Findings Suggest Strong Link to Insulin Resistance, Obesity

Friday, February 13, 2015

Gale Carey
Gale Carey, professor of nutrition, and her team of researchers found that laboratory rats that were exposed to polybrominated diphenyl ethers, or PBDEs, experienced a disruption in their metabolism that resulted in the development of metabolic obesity and enlarged livers in rats

Chemicals used as synthetic flame retardants that are found in common household items such as couches, carpet padding, and electronics have been found to cause metabolic and liver problems that can lead to insulin resistance, which is a major cause of obesity, according to new research from the University of New Hampshire.

The research was conducted by Gale Carey, professor of nutrition, and is funded by the NH Agricultural Experiment Station at the UNH College of Life Sciences and Agriculture. Carey and her team of researchers found that laboratory rats that were exposed to polybrominated diphenyl ethers, or PBDEs, experienced a disruption in their metabolism that resulted in the development of metabolic obesity and enlarged livers.

“Being obese or overweight increases one's risk of many diseases including Type 2 diabetes, high blood pressure, coronary heart disease, stroke, gall bladder disease, osteoarthritis, sleep apnea and certain cancers,” Carey said. In 2003, overweight and obesity-related medical expenses were 9.1 percent of total U.S. medical expenses at about $80 billion. New Hampshire's portion of this expense was $302 million.

“Despite the plethora of resources devoted to understanding the roles of diet and exercise in the obesity epidemic, this epidemic continues to escalate, suggesting that other environmental factors may be involved. At the biochemical level there is a growing body of experimental evidence suggesting certain environmental chemicals, or ‘obesogens’, could disrupt the body's metabolism and contribute to the obesity epidemic,” she said.

In Carey’s research, fat cells isolated from rats dosed with high levels of flame retardants daily for one month developed a sensitivity to hormones that was similar to the sensitivity experienced by people who are overweight: the fat cells became more sensitive to epinephrine and less sensitive to insulin.

“One of the hallmarks of somebody who is becoming diabetic – and often this accompanies weight gain – is that their fat cells become sluggish in their response to insulin. With epinephrine, the fat cells more easily release the fatty acids into the blood stream and if those fatty acids are not used, they promote insulin resistance,” Carey said.

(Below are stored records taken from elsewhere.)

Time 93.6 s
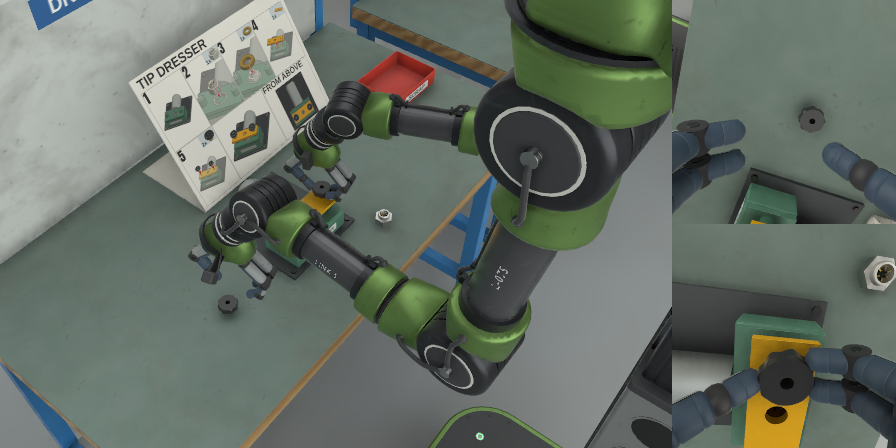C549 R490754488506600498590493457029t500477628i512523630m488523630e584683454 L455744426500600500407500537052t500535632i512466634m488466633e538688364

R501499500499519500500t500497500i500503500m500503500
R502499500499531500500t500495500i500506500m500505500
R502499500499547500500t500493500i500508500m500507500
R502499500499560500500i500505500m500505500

“Those two features – insulin resistance and epinephrine sensitivity – are two features of fat cells from people who are above normal weight. And that’s what we were seeing in our rats. Even though our rats had not gained weight, they were experiencing ‘metabolic obesity’,” she said.

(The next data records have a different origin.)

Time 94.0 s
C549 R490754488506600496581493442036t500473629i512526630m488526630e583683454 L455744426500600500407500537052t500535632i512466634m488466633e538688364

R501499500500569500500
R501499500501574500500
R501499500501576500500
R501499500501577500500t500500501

The cause of the flame retardant-induced insulin resistance is unknown but one possibility is the suppression of a key metabolic enzyme – phosphoenolpyruvate carboxykinase, or PEPCK – in the liver. Carey and her students found that the activity of PEPCK, which is responsible for sugar and fat metabolism, dropped by nearly 50 percent in livers of rats exposed to flame retardants for just one month, compared to controls.   

“Because PEPCK regulates production of the backbone of the fat molecule, if the backbone isn’t made, the fatty acids that usually attach to this backbone have nothing to attach to. Their levels can rise in the liver and the blood. And it is elevated fatty acids that can lead to insulin resistance,” Carey explained. Indeed, the lab’s most recent findings demonstrated that the ability to create the backbone for the fat molecule was suppressed by 42 percent in liver tissue from rats treated with flame retardants compared to controls. In addition, rats exposed to flame retardants were found to have livers that were significantly larger than livers of rats that had not been exposed.

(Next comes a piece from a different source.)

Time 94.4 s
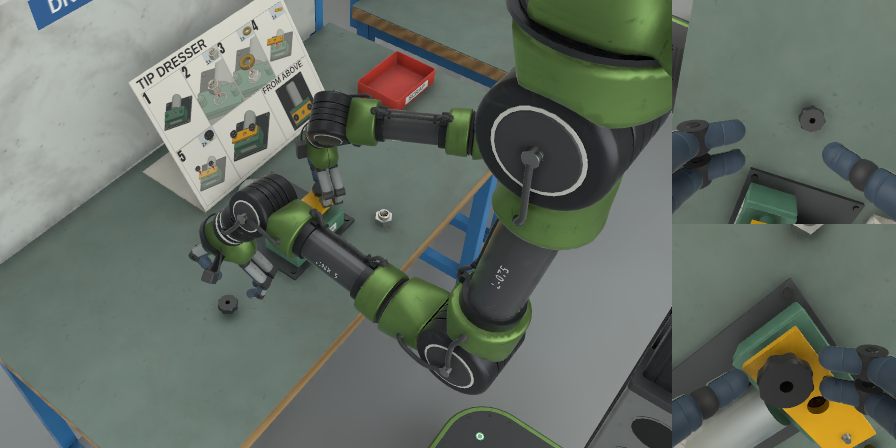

For more than ten years, Carey and more than a dozen graduate and undergraduate students have collaborated with researchers from several universities and industries across the nation to examine the persistent organic environmental chemicals that could impact human health. “The average person probably has about 300 chemicals in her body that are man made,” Carey said.

In a previous study, Carey and a graduate student examined the amount of flame retardant chemicals in breast milk. They found that the levels of these chemicals in breast milk are about two orders of magnitude greater than in European countries that do not allow the use of flame retardant chemicals.

Carey will discuss sugar metabolism at the Nashua Science Café New Hampshire as part of a program titled “The Science of Sugar” on Wednesday, Feb. 18, 2015. The free, two-hour event starts at 6 p.m. and will be held at Killarney’s Irish Pub in Nashua. 

Founded in 1887, the NH Agricultural Experiment Station at theUNH College of Life Sciences and Agriculture is UNH’s original research center and an elemental component of New Hampshire's land-grant university heritage and mission. We steward federal and state funding to provide unbiased and objective research concerning diverse aspects of sustainable agriculture and foods, aquaculture, forest management, and related wildlife, natural resources and rural community topics. We maintain the Woodman and Kingman agronomy and horticultural farms, the Macfarlane Greenhouses, the Fairchild Dairy Teaching and Research Center, and the Organic Dairy Research Farm. Additional properties also provide forage, forests and woodlands in direct support to research, teaching, and outreach.